In the course of the story Zacher is drawn into a murder investigation at the request of the victim’s widow, who feels that as a painter, he might see things differently. Well, he suggests, I may see the color in shadows and the relationship of one curve to another, but whether I can see elements in a crime scene that the police might have missed is doubtful.

And so it begins. Of course Paul Zacher does see things in the case differently and ends up with a target on his back for his trouble. There is the suggestion that he might be messing with things in San Miguel that are out of his depth and best left alone. After all, there are powers that be in this town both in the expat and Mexican communities that jealously guard their position. The book that emerged from this idea is titled Twenty Centavos.

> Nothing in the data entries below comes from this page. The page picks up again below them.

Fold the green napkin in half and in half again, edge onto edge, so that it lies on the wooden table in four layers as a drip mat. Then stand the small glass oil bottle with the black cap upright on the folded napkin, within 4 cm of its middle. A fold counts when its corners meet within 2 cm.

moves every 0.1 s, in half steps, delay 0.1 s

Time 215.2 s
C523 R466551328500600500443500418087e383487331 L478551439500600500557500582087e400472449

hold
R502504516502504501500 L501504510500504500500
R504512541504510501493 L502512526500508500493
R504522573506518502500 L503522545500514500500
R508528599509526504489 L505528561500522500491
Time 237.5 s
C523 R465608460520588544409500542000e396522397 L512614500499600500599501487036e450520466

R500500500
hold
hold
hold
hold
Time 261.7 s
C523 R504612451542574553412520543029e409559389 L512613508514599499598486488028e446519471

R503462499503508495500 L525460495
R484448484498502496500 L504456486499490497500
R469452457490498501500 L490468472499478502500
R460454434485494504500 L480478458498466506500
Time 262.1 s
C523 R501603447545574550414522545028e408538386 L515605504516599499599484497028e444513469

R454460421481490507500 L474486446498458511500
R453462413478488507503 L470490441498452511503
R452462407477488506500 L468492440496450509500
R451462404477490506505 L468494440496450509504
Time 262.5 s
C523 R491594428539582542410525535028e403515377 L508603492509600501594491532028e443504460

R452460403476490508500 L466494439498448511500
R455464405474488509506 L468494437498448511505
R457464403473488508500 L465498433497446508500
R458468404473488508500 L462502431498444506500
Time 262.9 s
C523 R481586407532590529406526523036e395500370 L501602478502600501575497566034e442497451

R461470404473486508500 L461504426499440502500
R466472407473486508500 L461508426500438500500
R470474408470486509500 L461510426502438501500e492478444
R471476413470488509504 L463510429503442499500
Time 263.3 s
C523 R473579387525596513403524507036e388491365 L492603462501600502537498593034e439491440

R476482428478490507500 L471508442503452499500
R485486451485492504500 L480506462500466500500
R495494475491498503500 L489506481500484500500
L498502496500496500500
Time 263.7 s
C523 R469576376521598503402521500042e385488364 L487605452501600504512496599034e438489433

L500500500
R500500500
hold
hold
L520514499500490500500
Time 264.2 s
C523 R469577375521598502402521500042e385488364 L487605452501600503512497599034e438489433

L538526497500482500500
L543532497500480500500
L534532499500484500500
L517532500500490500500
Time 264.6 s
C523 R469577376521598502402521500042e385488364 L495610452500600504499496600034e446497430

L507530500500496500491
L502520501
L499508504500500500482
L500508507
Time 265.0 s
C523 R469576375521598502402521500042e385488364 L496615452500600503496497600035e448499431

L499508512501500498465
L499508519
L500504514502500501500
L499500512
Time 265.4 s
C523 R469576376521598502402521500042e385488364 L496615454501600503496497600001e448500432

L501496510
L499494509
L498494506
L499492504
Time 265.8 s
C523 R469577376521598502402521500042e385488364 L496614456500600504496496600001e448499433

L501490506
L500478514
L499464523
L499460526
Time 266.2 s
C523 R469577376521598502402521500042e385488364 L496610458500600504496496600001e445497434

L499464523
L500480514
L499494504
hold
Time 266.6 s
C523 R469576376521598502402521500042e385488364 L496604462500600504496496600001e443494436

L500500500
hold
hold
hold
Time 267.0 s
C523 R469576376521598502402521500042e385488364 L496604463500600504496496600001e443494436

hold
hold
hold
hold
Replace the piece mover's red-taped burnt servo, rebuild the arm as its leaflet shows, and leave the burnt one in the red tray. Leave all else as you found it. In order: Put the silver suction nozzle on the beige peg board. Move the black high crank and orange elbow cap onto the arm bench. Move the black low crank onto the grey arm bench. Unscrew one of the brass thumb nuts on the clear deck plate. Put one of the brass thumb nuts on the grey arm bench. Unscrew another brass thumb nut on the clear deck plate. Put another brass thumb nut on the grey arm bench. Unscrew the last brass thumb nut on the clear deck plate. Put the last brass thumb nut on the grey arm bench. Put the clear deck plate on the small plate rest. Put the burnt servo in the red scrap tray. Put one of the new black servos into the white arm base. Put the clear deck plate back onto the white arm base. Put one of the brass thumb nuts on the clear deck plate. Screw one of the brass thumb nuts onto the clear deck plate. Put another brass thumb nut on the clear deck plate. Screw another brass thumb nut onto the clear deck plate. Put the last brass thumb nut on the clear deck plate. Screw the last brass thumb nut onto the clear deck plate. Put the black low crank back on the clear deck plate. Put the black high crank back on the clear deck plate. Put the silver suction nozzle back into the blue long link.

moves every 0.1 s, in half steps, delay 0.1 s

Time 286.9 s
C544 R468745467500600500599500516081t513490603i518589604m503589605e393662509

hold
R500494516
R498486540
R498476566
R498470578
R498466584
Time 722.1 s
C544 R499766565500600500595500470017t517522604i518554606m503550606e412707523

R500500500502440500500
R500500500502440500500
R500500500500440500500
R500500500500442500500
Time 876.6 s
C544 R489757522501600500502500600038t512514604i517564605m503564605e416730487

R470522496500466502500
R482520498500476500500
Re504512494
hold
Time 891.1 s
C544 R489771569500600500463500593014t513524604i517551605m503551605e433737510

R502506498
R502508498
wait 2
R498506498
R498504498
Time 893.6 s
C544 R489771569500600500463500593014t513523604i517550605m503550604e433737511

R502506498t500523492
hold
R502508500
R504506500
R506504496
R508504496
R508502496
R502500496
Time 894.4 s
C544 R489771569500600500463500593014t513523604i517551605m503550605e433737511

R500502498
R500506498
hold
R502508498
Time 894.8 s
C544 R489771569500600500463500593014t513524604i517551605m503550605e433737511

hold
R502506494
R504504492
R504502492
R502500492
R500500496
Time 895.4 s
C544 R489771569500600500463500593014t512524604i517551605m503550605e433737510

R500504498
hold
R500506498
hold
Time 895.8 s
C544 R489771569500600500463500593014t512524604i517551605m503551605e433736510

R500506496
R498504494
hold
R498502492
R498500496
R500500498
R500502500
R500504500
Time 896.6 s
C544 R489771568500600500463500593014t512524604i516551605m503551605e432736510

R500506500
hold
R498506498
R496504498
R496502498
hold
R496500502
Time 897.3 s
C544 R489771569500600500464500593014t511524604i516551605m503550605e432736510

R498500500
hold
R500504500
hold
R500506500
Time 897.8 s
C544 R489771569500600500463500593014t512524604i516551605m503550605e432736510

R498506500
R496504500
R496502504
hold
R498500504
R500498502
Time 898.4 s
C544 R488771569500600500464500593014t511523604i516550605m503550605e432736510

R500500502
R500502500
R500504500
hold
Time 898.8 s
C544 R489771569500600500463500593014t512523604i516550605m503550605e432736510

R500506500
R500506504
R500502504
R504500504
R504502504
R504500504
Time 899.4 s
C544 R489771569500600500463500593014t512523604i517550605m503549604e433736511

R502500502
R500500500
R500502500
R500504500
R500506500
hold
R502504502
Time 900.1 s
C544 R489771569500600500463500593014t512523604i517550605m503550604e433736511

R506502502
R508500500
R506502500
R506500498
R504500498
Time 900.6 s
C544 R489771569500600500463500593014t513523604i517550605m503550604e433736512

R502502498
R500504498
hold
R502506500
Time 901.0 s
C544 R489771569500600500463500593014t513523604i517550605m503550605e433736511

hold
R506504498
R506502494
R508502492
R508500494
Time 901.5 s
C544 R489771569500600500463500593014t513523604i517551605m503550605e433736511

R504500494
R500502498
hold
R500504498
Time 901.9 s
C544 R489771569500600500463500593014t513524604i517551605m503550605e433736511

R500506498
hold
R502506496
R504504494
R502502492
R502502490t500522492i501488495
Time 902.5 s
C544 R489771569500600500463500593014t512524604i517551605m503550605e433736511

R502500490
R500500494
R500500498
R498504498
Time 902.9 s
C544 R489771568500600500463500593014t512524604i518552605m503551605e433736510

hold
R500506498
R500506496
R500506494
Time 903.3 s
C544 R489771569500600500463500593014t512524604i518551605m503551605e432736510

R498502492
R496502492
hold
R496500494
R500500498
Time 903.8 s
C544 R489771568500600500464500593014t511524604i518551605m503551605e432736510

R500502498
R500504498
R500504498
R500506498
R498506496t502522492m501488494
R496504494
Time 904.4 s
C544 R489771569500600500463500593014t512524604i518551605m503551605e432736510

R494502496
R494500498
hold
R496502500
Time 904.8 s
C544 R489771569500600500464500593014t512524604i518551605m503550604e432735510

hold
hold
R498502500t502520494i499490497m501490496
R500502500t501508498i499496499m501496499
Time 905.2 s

But mysteries are like peanuts, and you can rarely stop with one. My second idea was a simple one. There are four surviving Mayan books, called codices, in existence. They are all in European collections: a humiliation for the Mexican government. What if a fifth codex were to be discovered in an ancient trunk in Mexico City, among the looted belongings of an elderly woman who was being taken from her family home to a rest home. Suppose that codex contains a message that had relevance today for the Zapatistas in Chiapas. In the dust up that follows, the Mexican government, a collector with deep pockets, and the Zapatistas themselves all take positions in a deadly struggle against Paul Zacher and his partners. Naturally, the book is titled, The Fifth Codex.

In third book of this series, a disgraced former vice president of the United States retired to San Miguel and bought a suitable mansion in el centro. When he needs his portrait painted to give his backstory a little better image, it’s no surprise that Paul Zacher is asked to paint it. When the subject is murdered by having an artist’s paintbrush driven through his ear into his brain, the geometry of Paul’s Zacher’s position rapidly changes for the worse and he flees to Guanajuato with his historian girlfriend, Maya Sanchez. Not surprisingly, this third mystery in the series is titled, Brushwork.

Seven more in this series have been published, for a total of ten. The eleventh one, set in the Yucatan jungle, will be coming out shortly. It’s titled The Predator.